At trial, Nicholas testified that O'Neal told him two different versions of what happened. Nicholas claimed that O'Neal called him to tell him to come home because his mother had tripped over the dog and injured her leg. Nicholas claimed, however, that after he arrived at the house, O'Neal told him that, as Landry was trying to get out of the car, the dog got in her way, and O'Neal tried to kick the dog, but he missed and kicked Landry.  Nicholas further testified that he found a necklace that he had given to his mother for Mother's Day in the garage. The necklace was broken into pieces with a lock of hair stuck to it.  Nicholas, however, did not turn the necklace over to the police or mention finding it; instead, he kept it until he delivered it to the district attorney just days before the trial began.

From the opinion, it appears that the only witness besides Landry, O'Neal, Nicholas, and the officer who gave relevant testimony was Dr. Barbieri, the orthopedic surgeon who repaired Landry's broken femur. He stated that the type of break that Landry sustained was usually the result of a high-energy force like a fall from a great height or a car accident, not the result of a simple fall.  Photographs of O'Neal's bruises were also introduced at trial  After O'Neal was convicted of aggravated domestic violence he raised two evidentiary arguments on appeal.

The first argument was that the court erred by allowing testimony about the necklace, which was not produced until days before trial.  The Court of Appeals of Mississippi doubted that the trial court committed error and further found that "testimony about the broken necklace was cumulative evidence of Landry's testimony that she was violently removed from the car by her hair and thrown onto the garage floor by O'Neal. Thus, any error created by the admission of the necklace was harmless in nature."

The second argument was that Dr. Barbieri was not classified as an expert witness an yet rendered expert opinion testimony regarding causation.  The Court of Appeals of Mississippi agreed with O'Neal but found that the admission of Dr. Barbieri's testimony was harmless error because "[e]ven without Dr. Barbieri's testimony as to causation, there was sufficient evidence submitted to the jury to establish the crime of aggravated domestic violence. Landry testified that O'Neal forced her out of her car, threw her down on the garage floor, and kicked and stomped on her leg and back. Photographs that show the bruises on her body, which were consistent with her testimony, were admitted into evidence. The officer who arrived on the scene testified that Landry was in a great deal of pain from the injury."

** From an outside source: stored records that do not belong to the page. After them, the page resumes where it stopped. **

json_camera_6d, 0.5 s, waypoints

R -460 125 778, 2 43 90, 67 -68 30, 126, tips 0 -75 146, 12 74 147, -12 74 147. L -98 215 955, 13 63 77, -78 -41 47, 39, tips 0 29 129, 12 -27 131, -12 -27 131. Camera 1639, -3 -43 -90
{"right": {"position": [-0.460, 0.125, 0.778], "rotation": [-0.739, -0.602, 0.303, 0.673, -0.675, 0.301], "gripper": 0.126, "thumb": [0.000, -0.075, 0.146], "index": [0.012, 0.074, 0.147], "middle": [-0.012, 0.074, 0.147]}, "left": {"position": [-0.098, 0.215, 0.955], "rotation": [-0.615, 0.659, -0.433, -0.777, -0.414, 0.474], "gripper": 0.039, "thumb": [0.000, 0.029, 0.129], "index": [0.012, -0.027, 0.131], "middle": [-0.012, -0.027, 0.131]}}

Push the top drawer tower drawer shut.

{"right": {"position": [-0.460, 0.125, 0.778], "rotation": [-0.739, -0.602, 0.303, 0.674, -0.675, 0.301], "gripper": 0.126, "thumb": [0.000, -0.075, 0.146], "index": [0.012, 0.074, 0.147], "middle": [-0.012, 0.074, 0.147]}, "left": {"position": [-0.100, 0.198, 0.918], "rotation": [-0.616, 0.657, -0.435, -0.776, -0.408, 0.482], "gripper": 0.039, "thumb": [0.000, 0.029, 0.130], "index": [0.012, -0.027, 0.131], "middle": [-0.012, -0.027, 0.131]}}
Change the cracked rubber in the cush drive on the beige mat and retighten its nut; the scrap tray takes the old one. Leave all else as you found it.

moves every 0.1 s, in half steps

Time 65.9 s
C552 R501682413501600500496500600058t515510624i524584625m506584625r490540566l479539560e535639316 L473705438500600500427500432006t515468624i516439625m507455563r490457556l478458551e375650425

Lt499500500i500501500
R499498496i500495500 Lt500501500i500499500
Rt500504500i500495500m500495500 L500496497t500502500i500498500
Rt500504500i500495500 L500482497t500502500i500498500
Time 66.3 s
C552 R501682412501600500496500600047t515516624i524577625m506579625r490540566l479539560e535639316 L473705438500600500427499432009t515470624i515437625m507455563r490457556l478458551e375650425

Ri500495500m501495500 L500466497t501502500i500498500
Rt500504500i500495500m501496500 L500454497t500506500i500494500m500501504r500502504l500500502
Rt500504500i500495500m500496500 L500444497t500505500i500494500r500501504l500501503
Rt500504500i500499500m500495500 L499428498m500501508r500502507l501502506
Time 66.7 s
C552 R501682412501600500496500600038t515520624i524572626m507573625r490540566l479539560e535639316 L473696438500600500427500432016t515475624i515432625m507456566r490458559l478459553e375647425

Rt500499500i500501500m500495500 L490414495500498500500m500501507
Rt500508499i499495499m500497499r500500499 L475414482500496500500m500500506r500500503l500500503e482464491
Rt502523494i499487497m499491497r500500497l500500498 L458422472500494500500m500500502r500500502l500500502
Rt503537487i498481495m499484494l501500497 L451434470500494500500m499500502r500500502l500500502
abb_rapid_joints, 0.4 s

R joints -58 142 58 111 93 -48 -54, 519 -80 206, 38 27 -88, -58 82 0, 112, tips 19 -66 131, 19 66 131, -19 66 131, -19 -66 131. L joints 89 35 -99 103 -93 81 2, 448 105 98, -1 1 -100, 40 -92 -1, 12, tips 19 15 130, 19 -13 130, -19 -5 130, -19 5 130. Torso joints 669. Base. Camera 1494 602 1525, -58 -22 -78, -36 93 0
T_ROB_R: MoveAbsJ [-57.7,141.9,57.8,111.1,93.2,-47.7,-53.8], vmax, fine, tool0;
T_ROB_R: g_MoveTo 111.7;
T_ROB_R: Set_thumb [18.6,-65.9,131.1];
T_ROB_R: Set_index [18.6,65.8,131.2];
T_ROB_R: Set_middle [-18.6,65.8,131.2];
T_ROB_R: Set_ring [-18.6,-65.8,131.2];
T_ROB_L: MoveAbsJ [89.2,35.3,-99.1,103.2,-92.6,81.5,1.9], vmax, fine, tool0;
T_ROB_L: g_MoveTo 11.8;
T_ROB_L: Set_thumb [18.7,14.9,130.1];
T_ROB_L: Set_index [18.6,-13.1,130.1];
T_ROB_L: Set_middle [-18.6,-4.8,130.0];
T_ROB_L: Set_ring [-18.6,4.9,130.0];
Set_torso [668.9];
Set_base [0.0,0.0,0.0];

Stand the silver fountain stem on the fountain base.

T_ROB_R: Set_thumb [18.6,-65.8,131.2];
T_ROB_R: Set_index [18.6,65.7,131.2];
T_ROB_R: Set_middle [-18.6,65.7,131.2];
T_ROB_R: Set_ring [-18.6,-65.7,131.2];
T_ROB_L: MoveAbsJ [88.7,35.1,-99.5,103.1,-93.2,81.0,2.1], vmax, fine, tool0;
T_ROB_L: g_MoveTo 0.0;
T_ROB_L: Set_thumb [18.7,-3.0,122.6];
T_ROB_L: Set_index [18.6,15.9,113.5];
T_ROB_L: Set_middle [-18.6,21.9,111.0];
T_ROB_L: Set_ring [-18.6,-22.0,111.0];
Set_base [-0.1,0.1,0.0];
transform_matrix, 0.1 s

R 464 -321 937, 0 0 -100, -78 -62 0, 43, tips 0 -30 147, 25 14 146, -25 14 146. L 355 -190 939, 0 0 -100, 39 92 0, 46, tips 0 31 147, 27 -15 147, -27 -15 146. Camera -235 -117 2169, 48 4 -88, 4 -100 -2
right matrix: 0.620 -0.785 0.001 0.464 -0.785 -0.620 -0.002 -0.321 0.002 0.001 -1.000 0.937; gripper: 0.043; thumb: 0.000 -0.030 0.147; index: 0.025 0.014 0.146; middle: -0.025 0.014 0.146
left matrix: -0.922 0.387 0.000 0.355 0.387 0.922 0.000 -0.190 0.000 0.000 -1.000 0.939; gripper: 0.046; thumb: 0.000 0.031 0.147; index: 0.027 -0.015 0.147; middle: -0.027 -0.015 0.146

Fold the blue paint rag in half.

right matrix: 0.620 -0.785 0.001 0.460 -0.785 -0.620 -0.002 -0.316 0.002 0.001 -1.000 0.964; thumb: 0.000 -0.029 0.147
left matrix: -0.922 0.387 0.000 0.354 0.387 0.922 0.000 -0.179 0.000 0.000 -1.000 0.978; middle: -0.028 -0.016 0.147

In other words, the only evidence of O'Neal's guilt was Landry's testimony.  The photographs showing bruises on Landry's body were consistent with her story, but they were also ostensibly consistent with O'Neal's story at trial that Landry and he fell over while he was helping her out of the car.  This is where Dr. Barbieri's testimony about the injuries being caused high energy force rather than a simple fall was necessary.  Similarly, the officer's testimony that Landry was in a great deal of pain was consistent with either O'Neal's story or Landry's story. This is where the testimony about hair in the necklace was necessary to corroborate Landry's claim that O'Neal grabbed her by the hair.

Now, certainly, Landry's testimony was more credible than O'Neal's story based upon the fact that O'Neal apparently told a few people slightly different accounts of what happened; however, I simply don't see how the Court of Appeals of Mississippi could have found that the admission of the only testimony corroborating Landry's testimony was "harmless error."